If we eat in public, we clean up after ourselves, right? We try not to be a total mess that spills shit all over public spaces. It should be the same about emotional garbage. It’s not ok to be this emotionally messy and not try to clean yourself up.

I read this kind of post at least once a day from different sources. I linked one yesterday, here is one from today. If I wanted to find 15 more right now by different people, I could. People seem to think it’s cute or something. And the reason is always something ridiculous, like the news or FB memes or some garbage they’ve seen on TV. Obviously, I’m not dumping on folks who are emotional because of something serious – an illness, a diagnosis, a financial calamity. It’s the showy sufferers who sacrifice their tender soul at the altar of the suffering humanity that I’m talking about.

Midwestern Husbands

It seems to be a common tradition among Midwestern husbands to collect points in order to get a business class trip somewhere (and back) for the wife. Usually you are supposed to get it by the time she turns 50.
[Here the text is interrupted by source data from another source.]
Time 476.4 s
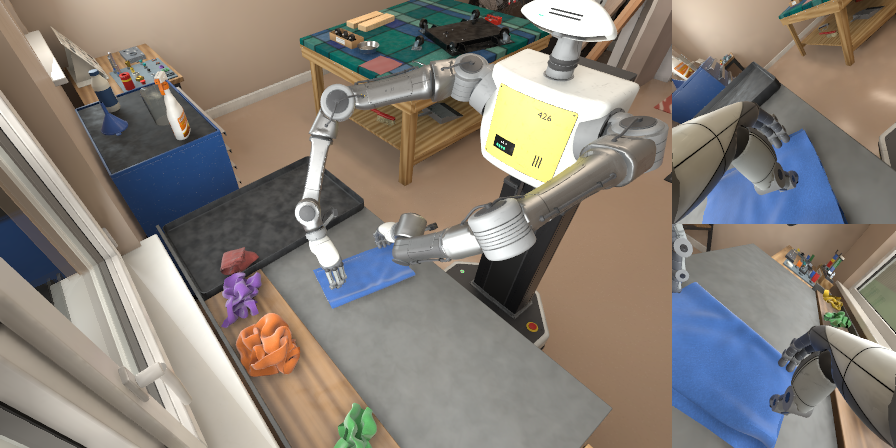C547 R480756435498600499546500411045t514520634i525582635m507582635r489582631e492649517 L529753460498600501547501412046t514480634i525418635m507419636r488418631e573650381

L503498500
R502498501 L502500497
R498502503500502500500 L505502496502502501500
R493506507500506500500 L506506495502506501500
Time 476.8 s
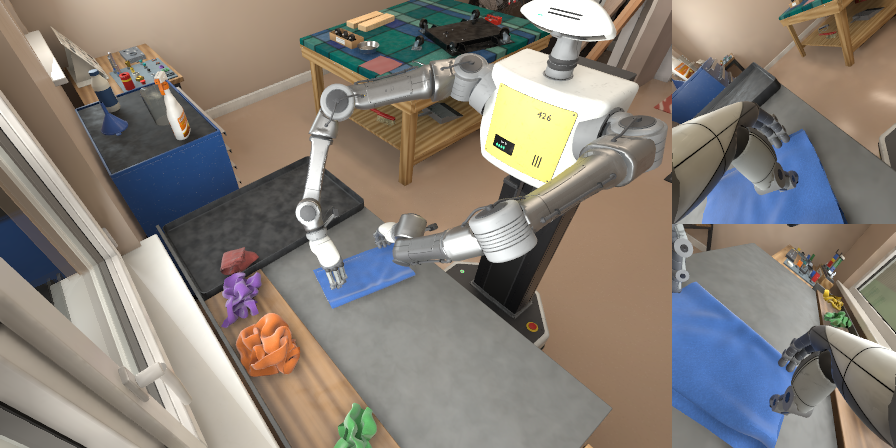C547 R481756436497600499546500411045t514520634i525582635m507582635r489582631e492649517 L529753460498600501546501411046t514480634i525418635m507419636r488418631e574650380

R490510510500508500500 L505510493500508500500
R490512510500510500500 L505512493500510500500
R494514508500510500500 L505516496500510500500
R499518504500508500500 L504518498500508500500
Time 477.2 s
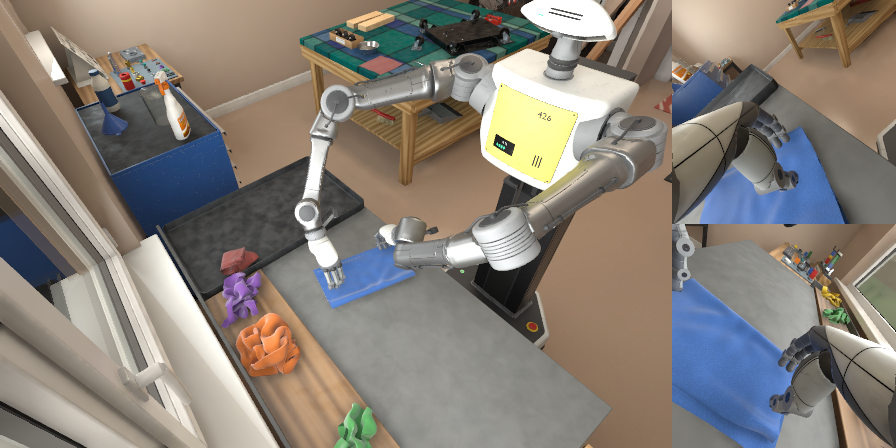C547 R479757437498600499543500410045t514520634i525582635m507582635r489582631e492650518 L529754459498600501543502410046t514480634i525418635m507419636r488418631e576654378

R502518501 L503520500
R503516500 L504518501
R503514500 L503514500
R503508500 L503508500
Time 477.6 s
And it’s working classes, too. The pedicurist’s steel worker husband did it for her. How N, who communicates with nobody and is probably unaware that the region wherw we live is called the Midwest, knows about it is a mystery. It must be in the air.

The Daily Habit of Writing

Somebody let me down – it’s a long story and I don’t want to go into details because it’s boring – and I now have to write an abstract for a conference talk on the fly. I’m writing it as the Heathrow shuttle is taking me from terminal 3 to terminal 5. It’s 3:40 am where I’m from and I’ve had a total of 6,5 hours of sleep in the past 48 hours.

But it’s ok, it’s fine, it’s just an abstract. I did it, got it out of the way, and fell into Harrods. I don’t get why people romanticize these conference abstracts so. “I don’t have time to write my abstract! There’s only three weeks left!” Three weeks? In three weeks you can write the whole talk twice over and have time for extensive snooze sessions every day.

And it’s the same with session proposals. People bicker for weeks who’s going to write it and what it’s going to be like. I sit down and do the whole thing in 20 minutes between classes because who’s got the time to drag it out like this?

Committee documents, reports, academic service writing – it’s the same thing. I churn them out like a maniac.

The habit of daily writing is great not only because you produce a lot but also because it demystifies writing. You no longer need exotic and complex rituals to make writing possible. You just sit down (or sometimes hang off a railing on a shuttle), write, and move on.